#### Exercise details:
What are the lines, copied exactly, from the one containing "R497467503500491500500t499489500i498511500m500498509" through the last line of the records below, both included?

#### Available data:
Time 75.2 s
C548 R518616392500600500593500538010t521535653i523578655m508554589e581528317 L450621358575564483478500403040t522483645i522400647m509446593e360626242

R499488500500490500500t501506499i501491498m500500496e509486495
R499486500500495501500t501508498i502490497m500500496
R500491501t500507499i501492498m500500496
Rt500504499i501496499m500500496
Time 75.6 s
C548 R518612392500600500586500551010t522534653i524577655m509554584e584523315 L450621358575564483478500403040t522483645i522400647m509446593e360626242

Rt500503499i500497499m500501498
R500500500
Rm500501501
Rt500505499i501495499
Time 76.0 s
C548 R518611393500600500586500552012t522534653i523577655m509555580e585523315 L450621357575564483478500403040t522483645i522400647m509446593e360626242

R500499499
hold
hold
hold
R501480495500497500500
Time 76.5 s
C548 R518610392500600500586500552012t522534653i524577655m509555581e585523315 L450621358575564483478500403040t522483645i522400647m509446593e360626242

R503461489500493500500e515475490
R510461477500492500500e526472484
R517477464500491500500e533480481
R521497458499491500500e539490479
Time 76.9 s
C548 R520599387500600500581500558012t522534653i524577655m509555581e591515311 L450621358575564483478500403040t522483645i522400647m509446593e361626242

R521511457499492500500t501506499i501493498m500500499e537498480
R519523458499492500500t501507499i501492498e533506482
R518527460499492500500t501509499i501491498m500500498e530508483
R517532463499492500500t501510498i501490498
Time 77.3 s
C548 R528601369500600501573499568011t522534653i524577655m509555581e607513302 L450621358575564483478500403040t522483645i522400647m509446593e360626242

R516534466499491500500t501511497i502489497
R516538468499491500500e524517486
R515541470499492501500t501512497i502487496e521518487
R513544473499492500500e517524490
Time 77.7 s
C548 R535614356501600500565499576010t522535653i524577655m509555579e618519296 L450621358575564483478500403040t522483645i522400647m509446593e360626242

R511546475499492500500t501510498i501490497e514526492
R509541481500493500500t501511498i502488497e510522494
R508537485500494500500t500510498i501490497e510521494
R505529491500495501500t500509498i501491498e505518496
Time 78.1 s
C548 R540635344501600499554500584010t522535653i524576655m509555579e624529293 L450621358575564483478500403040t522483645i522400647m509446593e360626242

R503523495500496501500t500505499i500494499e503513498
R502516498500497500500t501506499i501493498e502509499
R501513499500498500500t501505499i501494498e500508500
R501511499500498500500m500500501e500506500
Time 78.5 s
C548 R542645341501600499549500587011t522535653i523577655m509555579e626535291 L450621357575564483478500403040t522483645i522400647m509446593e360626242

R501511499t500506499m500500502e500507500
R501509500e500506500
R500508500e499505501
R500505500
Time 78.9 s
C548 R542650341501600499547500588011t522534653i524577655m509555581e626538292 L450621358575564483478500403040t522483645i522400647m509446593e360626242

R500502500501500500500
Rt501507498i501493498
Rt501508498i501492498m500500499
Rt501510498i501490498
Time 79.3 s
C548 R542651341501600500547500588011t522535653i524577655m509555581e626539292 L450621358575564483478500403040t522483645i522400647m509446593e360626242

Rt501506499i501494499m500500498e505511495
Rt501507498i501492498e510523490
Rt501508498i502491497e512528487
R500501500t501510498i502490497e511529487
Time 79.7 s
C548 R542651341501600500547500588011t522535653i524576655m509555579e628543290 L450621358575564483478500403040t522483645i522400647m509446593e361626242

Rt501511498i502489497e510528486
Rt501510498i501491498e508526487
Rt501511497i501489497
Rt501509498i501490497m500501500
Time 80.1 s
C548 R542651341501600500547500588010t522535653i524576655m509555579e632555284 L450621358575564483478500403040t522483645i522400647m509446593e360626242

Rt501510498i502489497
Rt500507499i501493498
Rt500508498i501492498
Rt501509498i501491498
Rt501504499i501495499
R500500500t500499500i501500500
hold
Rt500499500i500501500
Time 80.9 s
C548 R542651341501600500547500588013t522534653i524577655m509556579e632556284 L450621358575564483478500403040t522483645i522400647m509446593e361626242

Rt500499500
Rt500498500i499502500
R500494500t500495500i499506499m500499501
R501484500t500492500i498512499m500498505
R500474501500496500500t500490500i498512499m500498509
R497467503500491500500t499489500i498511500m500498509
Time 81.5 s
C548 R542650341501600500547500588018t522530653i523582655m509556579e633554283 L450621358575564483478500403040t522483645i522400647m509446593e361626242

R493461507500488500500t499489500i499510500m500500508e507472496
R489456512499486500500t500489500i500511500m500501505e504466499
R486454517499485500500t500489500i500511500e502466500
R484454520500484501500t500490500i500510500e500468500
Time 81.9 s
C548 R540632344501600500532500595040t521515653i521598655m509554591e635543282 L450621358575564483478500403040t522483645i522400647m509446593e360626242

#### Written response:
R497467503500491500500t499489500i498511500m500498509
Time 81.5 s
C548 R542650341501600500547500588018t522530653i523582655m509556579e633554283 L450621358575564483478500403040t522483645i522400647m509446593e361626242

R493461507500488500500t499489500i499510500m500500508e507472496
R489456512499486500500t500489500i500511500m500501505e504466499
R486454517499485500500t500489500i500511500e502466500
R484454520500484501500t500490500i500510500e500468500
Time 81.9 s
C548 R540632344501600500532500595040t521515653i521598655m509554591e635543282 L450621358575564483478500403040t522483645i522400647m509446593e360626242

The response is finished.